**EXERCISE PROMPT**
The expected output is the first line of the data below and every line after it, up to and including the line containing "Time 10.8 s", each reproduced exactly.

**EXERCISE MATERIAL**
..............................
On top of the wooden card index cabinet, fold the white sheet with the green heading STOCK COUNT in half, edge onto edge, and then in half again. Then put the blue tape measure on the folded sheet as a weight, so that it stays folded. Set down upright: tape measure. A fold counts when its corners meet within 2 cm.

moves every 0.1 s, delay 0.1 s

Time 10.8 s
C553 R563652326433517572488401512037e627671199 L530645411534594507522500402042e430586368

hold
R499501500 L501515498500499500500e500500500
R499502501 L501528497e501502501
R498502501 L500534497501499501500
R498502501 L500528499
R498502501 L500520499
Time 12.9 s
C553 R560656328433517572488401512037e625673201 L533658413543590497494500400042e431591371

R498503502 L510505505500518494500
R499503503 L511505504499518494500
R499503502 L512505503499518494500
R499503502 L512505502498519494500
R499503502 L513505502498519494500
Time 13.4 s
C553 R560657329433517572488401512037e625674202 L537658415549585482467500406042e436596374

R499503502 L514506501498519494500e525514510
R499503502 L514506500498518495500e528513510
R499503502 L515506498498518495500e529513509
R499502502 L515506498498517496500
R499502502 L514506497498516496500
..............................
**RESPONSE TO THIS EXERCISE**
On top of the wooden card index cabinet, fold the white sheet with the green heading STOCK COUNT in half, edge onto edge, and then in half again. Then put the blue tape measure on the folded sheet as a weight, so that it stays folded. Set down upright: tape measure. A fold counts when its corners meet within 2 cm.

moves every 0.1 s, delay 0.1 s

Time 10.8 s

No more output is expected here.